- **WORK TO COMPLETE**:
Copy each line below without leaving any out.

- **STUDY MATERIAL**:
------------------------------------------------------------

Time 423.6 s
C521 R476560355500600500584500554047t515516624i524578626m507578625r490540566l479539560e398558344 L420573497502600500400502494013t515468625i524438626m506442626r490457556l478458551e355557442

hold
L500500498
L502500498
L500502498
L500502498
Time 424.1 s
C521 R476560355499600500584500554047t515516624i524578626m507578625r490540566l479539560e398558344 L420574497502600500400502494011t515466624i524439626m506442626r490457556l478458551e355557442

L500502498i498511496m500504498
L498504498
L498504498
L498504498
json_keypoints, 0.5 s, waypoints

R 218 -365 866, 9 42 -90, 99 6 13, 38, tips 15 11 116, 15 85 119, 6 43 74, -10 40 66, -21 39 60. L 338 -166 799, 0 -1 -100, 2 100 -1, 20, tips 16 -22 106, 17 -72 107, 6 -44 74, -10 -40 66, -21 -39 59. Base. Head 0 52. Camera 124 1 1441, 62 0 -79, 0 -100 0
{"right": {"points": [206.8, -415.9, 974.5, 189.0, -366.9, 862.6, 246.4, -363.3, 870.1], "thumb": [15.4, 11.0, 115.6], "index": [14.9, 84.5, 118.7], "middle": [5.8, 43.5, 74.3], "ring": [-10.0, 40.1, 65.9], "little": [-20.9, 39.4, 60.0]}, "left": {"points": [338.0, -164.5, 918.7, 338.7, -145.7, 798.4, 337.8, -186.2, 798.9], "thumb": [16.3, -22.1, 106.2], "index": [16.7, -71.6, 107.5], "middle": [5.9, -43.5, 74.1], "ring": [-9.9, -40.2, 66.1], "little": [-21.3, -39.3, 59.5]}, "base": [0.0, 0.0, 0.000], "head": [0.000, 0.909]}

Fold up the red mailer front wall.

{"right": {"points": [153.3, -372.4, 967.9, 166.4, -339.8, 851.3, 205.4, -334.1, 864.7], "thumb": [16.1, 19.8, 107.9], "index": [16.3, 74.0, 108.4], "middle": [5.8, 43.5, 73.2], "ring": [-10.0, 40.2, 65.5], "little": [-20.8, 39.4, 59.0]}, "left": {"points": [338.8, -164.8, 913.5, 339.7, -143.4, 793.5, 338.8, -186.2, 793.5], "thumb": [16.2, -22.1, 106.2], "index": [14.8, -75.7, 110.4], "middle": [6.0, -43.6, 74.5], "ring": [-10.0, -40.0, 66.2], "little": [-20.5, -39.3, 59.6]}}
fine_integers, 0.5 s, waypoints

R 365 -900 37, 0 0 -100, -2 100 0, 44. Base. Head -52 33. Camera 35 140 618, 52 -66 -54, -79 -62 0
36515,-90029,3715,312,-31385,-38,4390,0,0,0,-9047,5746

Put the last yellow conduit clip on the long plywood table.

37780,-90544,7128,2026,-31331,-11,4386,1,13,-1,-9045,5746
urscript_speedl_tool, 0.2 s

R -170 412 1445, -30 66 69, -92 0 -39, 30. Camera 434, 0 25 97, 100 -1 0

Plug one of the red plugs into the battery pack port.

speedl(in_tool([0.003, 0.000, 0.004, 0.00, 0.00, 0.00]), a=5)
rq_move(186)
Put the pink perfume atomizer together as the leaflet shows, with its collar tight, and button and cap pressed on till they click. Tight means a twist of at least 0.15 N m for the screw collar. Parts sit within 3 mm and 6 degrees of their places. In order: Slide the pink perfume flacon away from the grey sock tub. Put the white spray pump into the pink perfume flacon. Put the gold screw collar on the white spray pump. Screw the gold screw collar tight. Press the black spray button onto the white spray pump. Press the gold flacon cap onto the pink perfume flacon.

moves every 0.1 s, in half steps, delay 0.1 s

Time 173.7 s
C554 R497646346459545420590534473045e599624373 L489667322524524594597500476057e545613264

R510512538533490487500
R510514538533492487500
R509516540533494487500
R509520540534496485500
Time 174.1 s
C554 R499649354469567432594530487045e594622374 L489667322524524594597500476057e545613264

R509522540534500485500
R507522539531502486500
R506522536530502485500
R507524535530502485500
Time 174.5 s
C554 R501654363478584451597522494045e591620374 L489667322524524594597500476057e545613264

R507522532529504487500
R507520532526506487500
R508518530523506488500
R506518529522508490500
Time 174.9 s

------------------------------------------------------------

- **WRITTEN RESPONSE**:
Time 423.6 s
C521 R476560355500600500584500554047t515516624i524578626m507578625r490540566l479539560e398558344 L420573497502600500400502494013t515468625i524438626m506442626r490457556l478458551e355557442

hold
L500500498
L502500498
L500502498
L500502498
Time 424.1 s
C521 R476560355499600500584500554047t515516624i524578626m507578625r490540566l479539560e398558344 L420574497502600500400502494011t515466624i524439626m506442626r490457556l478458551e355557442

L500502498i498511496m500504498
L498504498
L498504498
L498504498
json_keypoints, 0.5 s, waypoints

R 218 -365 866, 9 42 -90, 99 6 13, 38, tips 15 11 116, 15 85 119, 6 43 74, -10 40 66, -21 39 60. L 338 -166 799, 0 -1 -100, 2 100 -1, 20, tips 16 -22 106, 17 -72 107, 6 -44 74, -10 -40 66, -21 -39 59. Base. Head 0 52. Camera 124 1 1441, 62 0 -79, 0 -100 0
{"right": {"points": [206.8, -415.9, 974.5, 189.0, -366.9, 862.6, 246.4, -363.3, 870.1], "thumb": [15.4, 11.0, 115.6], "index": [14.9, 84.5, 118.7], "middle": [5.8, 43.5, 74.3], "ring": [-10.0, 40.1, 65.9], "little": [-20.9, 39.4, 60.0]}, "left": {"points": [338.0, -164.5, 918.7, 338.7, -145.7, 798.4, 337.8, -186.2, 798.9], "thumb": [16.3, -22.1, 106.2], "index": [16.7, -71.6, 107.5], "middle": [5.9, -43.5, 74.1], "ring": [-9.9, -40.2, 66.1], "little": [-21.3, -39.3, 59.5]}, "base": [0.0, 0.0, 0.000], "head": [0.000, 0.909]}

Fold up the red mailer front wall.

{"right": {"points": [153.3, -372.4, 967.9, 166.4, -339.8, 851.3, 205.4, -334.1, 864.7], "thumb": [16.1, 19.8, 107.9], "index": [16.3, 74.0, 108.4], "middle": [5.8, 43.5, 73.2], "ring": [-10.0, 40.2, 65.5], "little": [-20.8, 39.4, 59.0]}, "left": {"points": [338.8, -164.8, 913.5, 339.7, -143.4, 793.5, 338.8, -186.2, 793.5], "thumb": [16.2, -22.1, 106.2], "index": [14.8, -75.7, 110.4], "middle": [6.0, -43.6, 74.5], "ring": [-10.0, -40.0, 66.2], "little": [-20.5, -39.3, 59.6]}}
fine_integers, 0.5 s, waypoints

R 365 -900 37, 0 0 -100, -2 100 0, 44. Base. Head -52 33. Camera 35 140 618, 52 -66 -54, -79 -62 0
36515,-90029,3715,312,-31385,-38,4390,0,0,0,-9047,5746

Put the last yellow conduit clip on the long plywood table.

37780,-90544,7128,2026,-31331,-11,4386,1,13,-1,-9045,5746
urscript_speedl_tool, 0.2 s

R -170 412 1445, -30 66 69, -92 0 -39, 30. Camera 434, 0 25 97, 100 -1 0

Plug one of the red plugs into the battery pack port.

speedl(in_tool([0.003, 0.000, 0.004, 0.00, 0.00, 0.00]), a=5)
rq_move(186)
Put the pink perfume atomizer together as the leaflet shows, with its collar tight, and button and cap pressed on till they click. Tight means a twist of at least 0.15 N m for the screw collar. Parts sit within 3 mm and 6 degrees of their places. In order: Slide the pink perfume flacon away from the grey sock tub. Put the white spray pump into the pink perfume flacon. Put the gold screw collar on the white spray pump. Screw the gold screw collar tight. Press the black spray button onto the white spray pump. Press the gold flacon cap onto the pink perfume flacon.

moves every 0.1 s, in half steps, delay 0.1 s

Time 173.7 s
C554 R497646346459545420590534473045e599624373 L489667322524524594597500476057e545613264

R510512538533490487500
R510514538533492487500
R509516540533494487500
R509520540534496485500
Time 174.1 s
C554 R499649354469567432594530487045e594622374 L489667322524524594597500476057e545613264

R509522540534500485500
R507522539531502486500
R506522536530502485500
R507524535530502485500
Time 174.5 s
C554 R501654363478584451597522494045e591620374 L489667322524524594597500476057e545613264

R507522532529504487500
R507520532526506487500
R508518530523506488500
R506518529522508490500
Time 174.9 s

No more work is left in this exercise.